No you don’t, Arlo aimed and fired twice clipping the gearbox and dislodging the tail rotor.

The helicopter’s chaotic movement distracted everyone.  The Impala slowed and almost ran into a gully.  Jose and Charlie turned toward the helicopter involuntarily.

Arlo looked for a shot, but there wasn’t a good one.  He nicked Jose, but the man was still on his feet, redirecting fire in Arlo’s direction.

The helicopter landed hard on the tail boom.  It rocked for a moment then toppled sideways into the narrow gully that Justin had nearly driven into moments before.

Justin raced into the scene and began a circle at high speed around the perimeter of the landing area, passing with 15 feet of Jose and Charlie.

This was a critical moment.  Arlo rose to his feet and fired in rapid succession toward the kidnappers.

Charlie went down.  Jose turned and returned fire, finally getting a good line of sight view of Arlo.  Bullets flew around Arlo, but at eighty meters there was no way for Jose to get an accurate shot in.  Still something grazed Arlo’s head.  He could feel blood beginning to flood from the wound and he struggled to keep his vision clear.  It was time to move in and finish this.

He approached rapidly, as the Impala circumnavigated the landing area before throwing gravel as it stopped at the entry point from which they had come.  Doors flew open.  The maneuver had created a fog of dust so dense that Arlo couldn’t see what was happening as he heard rapid pistol shots as he ran toward the cars.  Damn, I told them to stay in the car!

He arrived in time to see Jose on the ground gasping for breath.  Naomi was standing beside him.  Arlo recognized the battle, Save him or puke; save him or puke.  Turning to Naomi he said aloud, “I thought you were trained for this.”

“Trained, yes.  Experienced no.” She complained.

Jose stopped struggling.  Charlie was sitting glass eyed against the car.  Staring into nothing and not breathing.

Marshall and Justin were focused solely on Blake, who seemed okay but going into shock.  “Did you see that?  Did you see that?  What a shot?  I think they were going to kill me.  I always wanted to fly in a helicopter.  Marshall why don’t we have a helicopter.”

“Blake, you’re fine.  You’re going to be fine.” Marshall reassured his friend, while Justin clasped his hand tightly.

The dust was settling now and Arlo turned quickly.  “The helicopter pilot.  We need him.”

Looking past the crashed helicopter, they could see a figure topping the ridge about fifty meters to the east running as fast as he could.   Turning to Naomi he ordered, “You’re going to have to get him.”

“We don’t need him.  We can leave.  Let someone else get him.  I’m done killing for one day,” she argued.
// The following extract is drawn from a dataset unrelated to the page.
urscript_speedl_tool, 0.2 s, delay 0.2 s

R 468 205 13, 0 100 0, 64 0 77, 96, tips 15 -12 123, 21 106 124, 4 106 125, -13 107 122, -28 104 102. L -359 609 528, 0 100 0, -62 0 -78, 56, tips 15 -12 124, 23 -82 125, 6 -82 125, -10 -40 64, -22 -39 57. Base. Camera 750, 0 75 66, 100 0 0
“He is the one person who can tell us where they were planning to take these guys.  There may or may not be other ways to find out, but he is the best shot,” Arlo sat down hard.  “I’m afraid it’s up to you.”
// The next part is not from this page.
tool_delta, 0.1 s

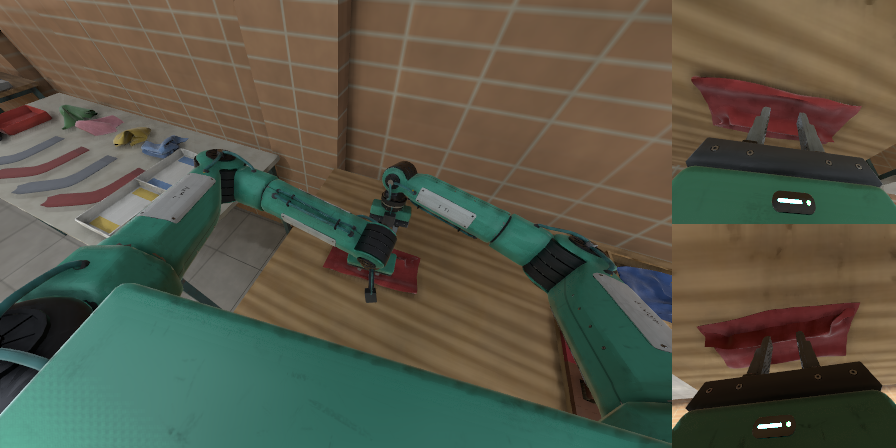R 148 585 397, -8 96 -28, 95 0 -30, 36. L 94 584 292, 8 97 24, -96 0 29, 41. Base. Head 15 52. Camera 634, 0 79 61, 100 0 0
Marshall turned and saw blood running down Arlo’s face.  “Arlo!  Are you going to be all right?  I’ll get the first aid kit.”

“Afraid not kiddo.”

“Head wound.  Lots of blood.  But it looks like it grazed you.  I think you’ll be okay,” Naomi corrected.

“That’s not the problem,” Arlo muttered.  Raising his pant leg, four distinct marks were starting to bruise.  He looked down, “Damn,” he growled.  How long can you survive strikes from three, no looks like four rattlesnake bites?”

They tried.  Marshall knew it was hopeless, but they tried anyway.  They made it back to the Wendover Community Health Center is thirty minutes.  Arlo was unconscious before they were half way back.  He lived for nearly four hours.